Ma in Italia la pioggia di soldi proveniente dallo Stato, dalle Regioni o dalla UE per la messa in sicurezza dalle alluvioni non è utilizzata per interventi extra-alveali di reti derivazione o creazione di riserve idriche, ma per disboscare, rialzare gli argini, alterare le sponde favorendo unicamente interessi economici locali. Queste operazioni condannano l’ecosistema fiume alla banalizzazione, sono condotte con macchinari altamente invasivi quali escavatori pesanti, e sono condotte in maniera ripetuta e generalizzata anche nel pieno della stagione riproduttiva della fauna selvatica. Oltre al taglio della vegetazione, l’utilizzo di questi macchinari comporta l’amminutamento dei rifiuti e dei materiali plastici spesso abbandonati lungo le rive in notevoli quantità, amplificando l’impatto negativo sulla qualità ambientale degli ecosistemi.
Il risultato è un aumento del degrado e del rischio come accade inevitabilmente quando l’uomo compete con la Natura invece di comprenderla e accettare i limiti che essa impone a livello di gestione ecosostenibile, l’unica che riteniamo ammissibile. In particolare gli interventi dell’ARDIS effettuati alcuni anni fa sul tratto del fiume Velino tra Caporio e Casette (denominato Fiume Morto) hanno previsto la distruzione della vegetazione di sponda e l’innalzamento di circa 5 metri dell’argine fluviale nel tratto a valle del Comune di Cittaducale, per circa 10 chilometri.

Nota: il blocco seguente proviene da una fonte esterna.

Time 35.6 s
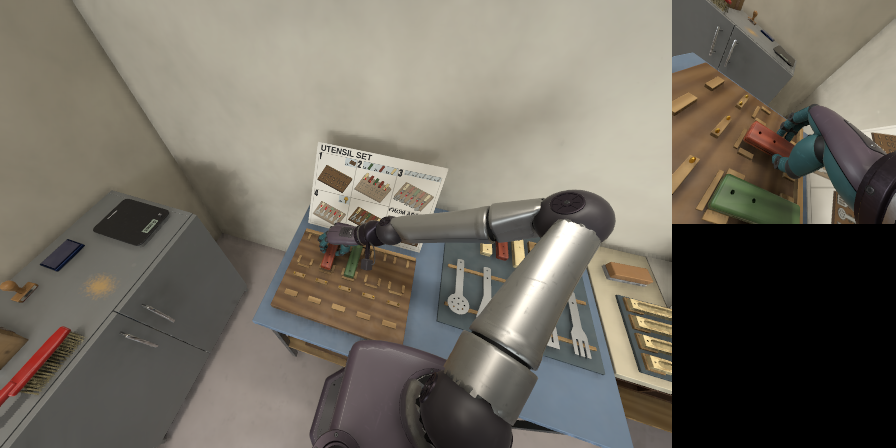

L’innalzamento delle sponde è stato effettuato nonostante, a causa delle derivazioni, questo tratto di fiume in estate è praticamente privo d’acqua perché viene completamente derivata dal canale artificiale costruito dall’Enel, che conduce l’acqua fino al Velino a Casette, violando la Direttiva 2000/60/CE per quanto riguarda il Minimo Deflusso Ecologico.
I lavori effettuati dall’ARDIS su insistente richiesta anche degli agricoltori e di Erg (Centrale Idroelettrica di Cotilia, a Cittaducale), causando disarticolazione del sistema ecologico-ripariale hanno aumentato il rischio per danni per dissesto idrogeologico, dilavamento dei terreni ed esondazioni con possibili perdite del raccolto o diminuzione della produzione proprio per il comparto agricolo, che sarebbe invece sicuramente avvantaggiato da una gestione naturalistica del territorio.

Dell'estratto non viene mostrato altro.